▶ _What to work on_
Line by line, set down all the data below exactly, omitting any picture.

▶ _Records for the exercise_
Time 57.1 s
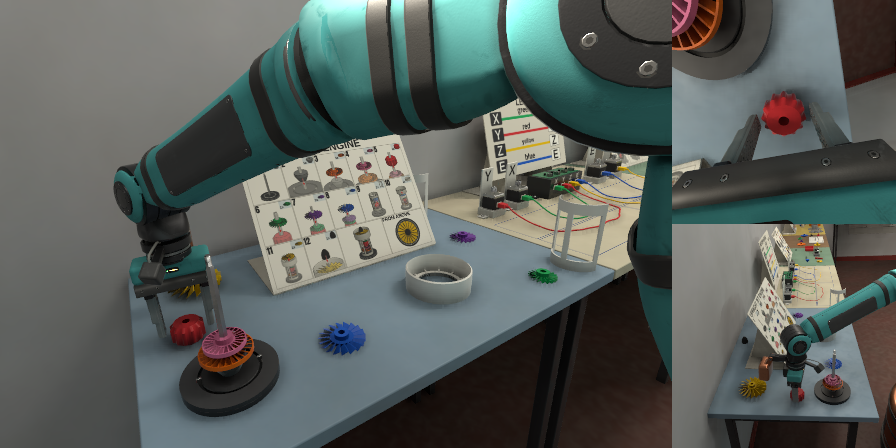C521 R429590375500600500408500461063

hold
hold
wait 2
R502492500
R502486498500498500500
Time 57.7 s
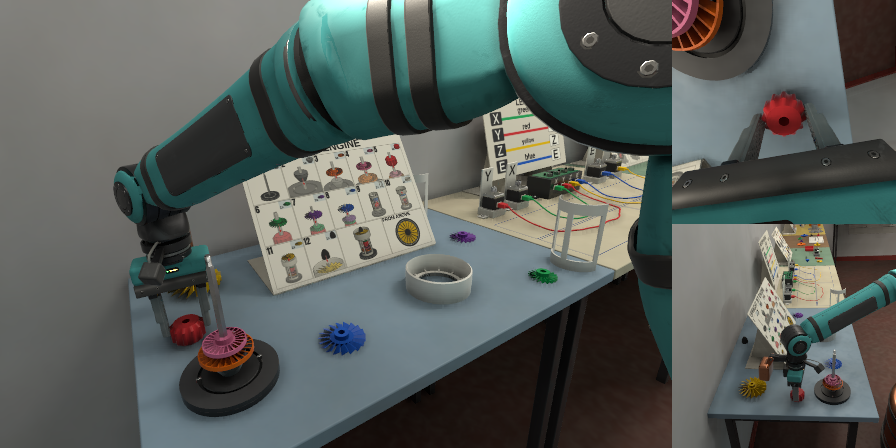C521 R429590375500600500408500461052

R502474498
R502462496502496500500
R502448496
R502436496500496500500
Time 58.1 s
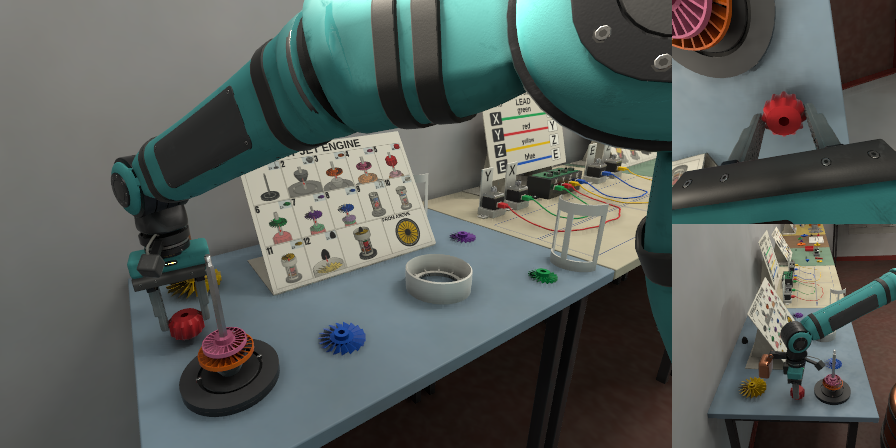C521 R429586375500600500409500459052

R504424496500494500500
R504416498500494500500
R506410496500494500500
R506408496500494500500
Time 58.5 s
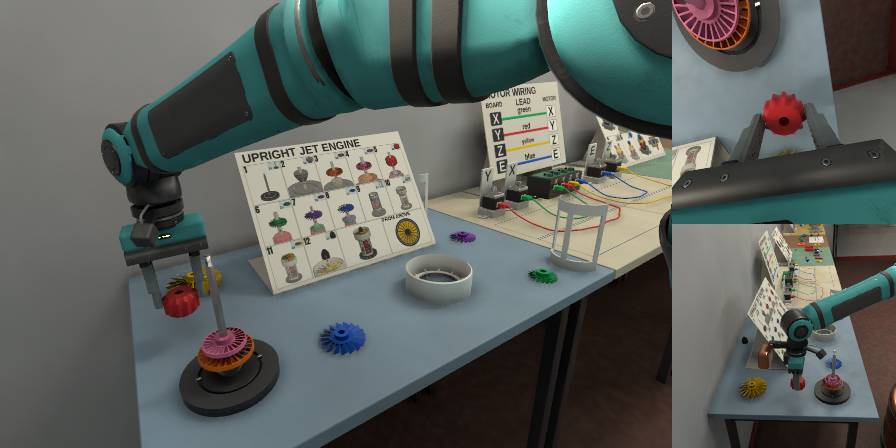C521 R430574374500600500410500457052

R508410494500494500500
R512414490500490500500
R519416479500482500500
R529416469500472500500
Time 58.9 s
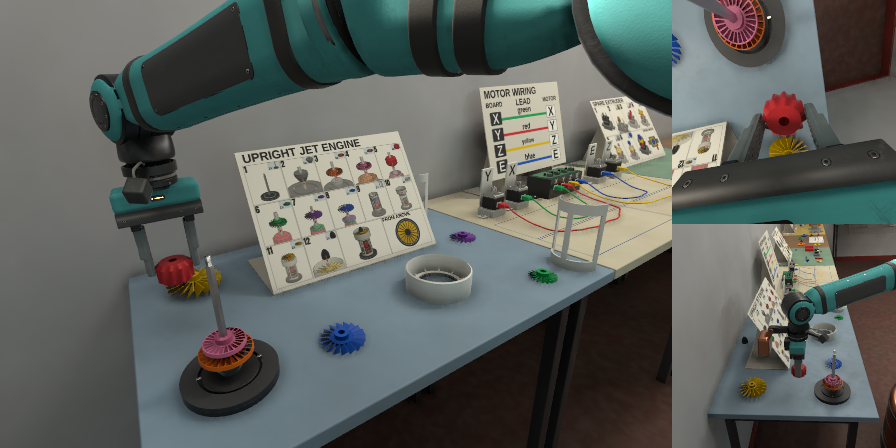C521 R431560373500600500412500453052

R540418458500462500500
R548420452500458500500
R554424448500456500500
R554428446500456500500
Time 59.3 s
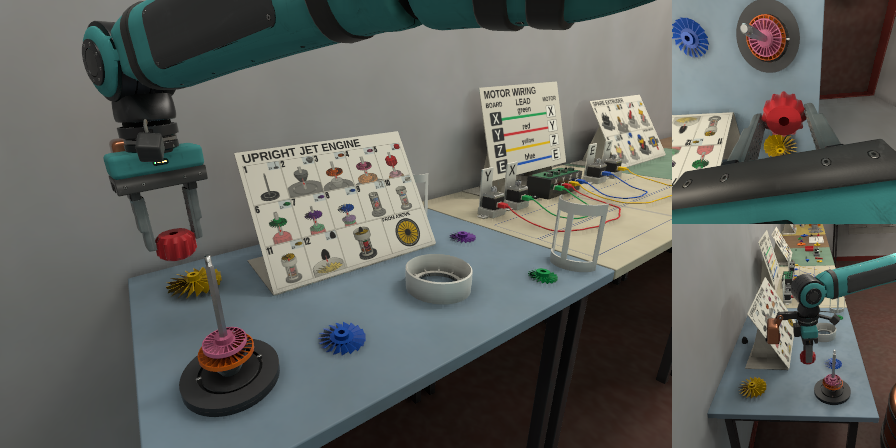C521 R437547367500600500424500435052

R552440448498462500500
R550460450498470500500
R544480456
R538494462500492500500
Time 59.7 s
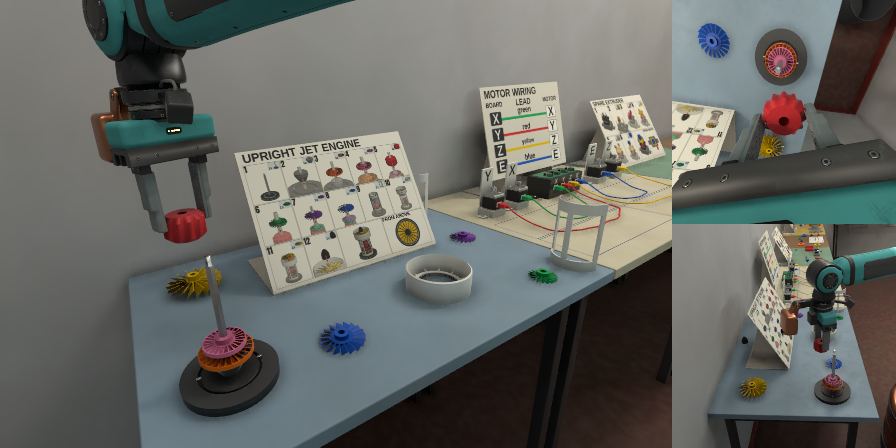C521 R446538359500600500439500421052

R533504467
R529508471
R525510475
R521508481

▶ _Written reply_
Time 57.1 s
C521 R429590375500600500408500461063

hold
hold
wait 2
R502492500
R502486498500498500500
Time 57.7 s
C521 R429590375500600500408500461052

R502474498
R502462496502496500500
R502448496
R502436496500496500500
Time 58.1 s
C521 R429586375500600500409500459052

R504424496500494500500
R504416498500494500500
R506410496500494500500
R506408496500494500500
Time 58.5 s
C521 R430574374500600500410500457052

R508410494500494500500
R512414490500490500500
R519416479500482500500
R529416469500472500500
Time 58.9 s
C521 R431560373500600500412500453052

R540418458500462500500
R548420452500458500500
R554424448500456500500
R554428446500456500500
Time 59.3 s
C521 R437547367500600500424500435052

R552440448498462500500
R550460450498470500500
R544480456
R538494462500492500500
Time 59.7 s
C521 R446538359500600500439500421052

R533504467
R529508471
R525510475
R521508481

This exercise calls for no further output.